Offset Tracking

Offset Tracking Operator

The Offset Tracking operator estimates the movement of glacier surfaces between two SAR images (reference and secondary) in both slant-range and azimuth direction. It performs cross-correlation on selected GCP-patches in reference and secondary images, and computes glacier velocities based on the shift computed for each GCP. Finally the glacier velocity map is computed through interpolation of the velocities computed for the GCP grid.

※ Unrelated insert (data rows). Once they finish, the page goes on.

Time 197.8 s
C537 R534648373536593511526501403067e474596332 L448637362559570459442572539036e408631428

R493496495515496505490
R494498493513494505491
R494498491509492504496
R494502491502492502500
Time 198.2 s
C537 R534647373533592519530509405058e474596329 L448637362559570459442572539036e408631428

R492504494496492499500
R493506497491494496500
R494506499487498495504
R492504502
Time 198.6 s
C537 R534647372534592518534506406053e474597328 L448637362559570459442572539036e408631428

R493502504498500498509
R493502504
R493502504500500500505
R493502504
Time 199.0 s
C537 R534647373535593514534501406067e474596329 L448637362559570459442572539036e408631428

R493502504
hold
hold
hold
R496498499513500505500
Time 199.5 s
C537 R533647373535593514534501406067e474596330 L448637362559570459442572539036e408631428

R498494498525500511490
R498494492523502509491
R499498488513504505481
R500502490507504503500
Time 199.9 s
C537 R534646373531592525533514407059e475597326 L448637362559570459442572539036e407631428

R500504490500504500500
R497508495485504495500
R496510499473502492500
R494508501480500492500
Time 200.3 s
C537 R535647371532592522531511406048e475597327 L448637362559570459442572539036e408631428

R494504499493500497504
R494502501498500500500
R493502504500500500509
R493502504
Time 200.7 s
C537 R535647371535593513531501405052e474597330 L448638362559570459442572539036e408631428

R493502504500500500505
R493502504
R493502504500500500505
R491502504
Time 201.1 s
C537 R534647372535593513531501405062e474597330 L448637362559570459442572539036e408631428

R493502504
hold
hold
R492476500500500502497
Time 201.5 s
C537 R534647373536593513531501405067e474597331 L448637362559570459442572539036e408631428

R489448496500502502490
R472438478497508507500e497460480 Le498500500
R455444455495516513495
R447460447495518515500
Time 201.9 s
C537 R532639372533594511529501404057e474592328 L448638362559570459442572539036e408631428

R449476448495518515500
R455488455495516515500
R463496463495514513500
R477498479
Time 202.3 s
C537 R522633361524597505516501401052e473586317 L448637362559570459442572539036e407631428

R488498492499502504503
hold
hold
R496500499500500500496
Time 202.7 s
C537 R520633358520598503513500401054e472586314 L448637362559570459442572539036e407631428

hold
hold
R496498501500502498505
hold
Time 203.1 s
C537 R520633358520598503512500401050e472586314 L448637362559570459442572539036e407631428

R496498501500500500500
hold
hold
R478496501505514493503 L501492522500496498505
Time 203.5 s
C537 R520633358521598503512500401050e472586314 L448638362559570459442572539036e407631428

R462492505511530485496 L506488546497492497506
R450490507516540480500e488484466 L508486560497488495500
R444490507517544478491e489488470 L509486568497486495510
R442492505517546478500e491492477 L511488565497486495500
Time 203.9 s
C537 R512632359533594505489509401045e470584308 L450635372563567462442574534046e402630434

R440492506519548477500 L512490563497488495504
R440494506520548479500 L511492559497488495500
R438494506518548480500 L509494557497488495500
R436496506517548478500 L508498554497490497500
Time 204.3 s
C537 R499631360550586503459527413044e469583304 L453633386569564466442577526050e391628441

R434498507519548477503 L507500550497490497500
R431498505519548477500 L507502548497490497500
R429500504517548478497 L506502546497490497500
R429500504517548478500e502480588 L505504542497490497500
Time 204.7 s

Brief Implementation Details

The offset tracking is performed by the following sub-steps:

  1. For user specified GCP grid in reference image, compute corresponding secondary pixel positions using normalized cross-correlation.
  2. For each point on the GCP grid, compute offset between reference and secondary images, and movement velocity. Point with velocity exceeding the user specified maximum velocity will be marked as outlier.
  3. Perform local average for offset on valid GCP points.
  4. Fill holes caused by the outliers. Offset and velocity will be calculated using weighted average.
  5. Finally, compute the velocity for all pixels in the reference image from the velocity on GCP grid by interpolation.

Offset Tracking with SNAP

The reference and secondary images used in offset tracking should be coregistered first by DEM assisted coregistration. The following steps should be followed:

  1. Run Apply Orbit File operator respectively with reference and secondary images as input to update the orbit state vectors in the metadata of the product with the precise orbit file.
  2. Run DEM Assisted Coregistration operator with both reference and secondary output from step 1 as input to coregister reference and secondary images.
  3. Run Offset Tracking operator with the coregistered stack as input to produce the glacier velocity map.
  4. To display the glacier velocity map, double click on the velocity band name. To show the glacier velocity vectors, click on "Layer Manager" and add "Coregistered GCP Movement Vector" layer. The velocity vectors on the user specified GCP grid will be displayed.

Parameters Used

   The parameters used by the operator are as follows:
  1. Grid Azimuth Spacing (in pixels): The GCP grid azimuth spacing in pixels.
  2. Grid Range Spacing (in pixels): The GCP grid range spacing in pixels.
  3. Grid Azimuth Spacing (in meters): The GCP grid azimuth spacing in meters. It is updated automatically based on user input in 1.
  4. Grid Range Spacing (in meters): The GCP grid range spacing in meters. It is updated automatically based on user input in 2.
  5. Grid Azimuth Dimension: The number of lines of the GCP grid. It is updated automatically based on user input in 1.
  6. Grid Range Dimension: The number of columns of the GCP grid. It is updated automatically based on user input in 2.
  7. Total GCP Points: The total number of points in the GCP grid. It is updated automatically based on user input in 1 and 2.
  8. Registration Window Width: The window width for cross-correlation.
  9. Registration Window Height: The window height for cross-correlation.
  10. Cross-Correlation Threshold: Threshold for normalized cross-correlation value. If the cross-correlation value is greater than the threshold, then the estimated offset is considered valid, otherwise invalid.
  11.  Average Box Size: Size of sliding window for averaging offsets computed for GCPs.
  12.  Max Velocity: The maximum allowed glacier velocity in meters per day. It is used in eliminating outliers.
  13. Radius for Hole Filling: It defines the size of the window for hole filling. For GCP that has no valid offset, a window with given radius centered at the GCP is defined. Offsets from valid GCPs within the window are used in interpolating the offset for the current GCP.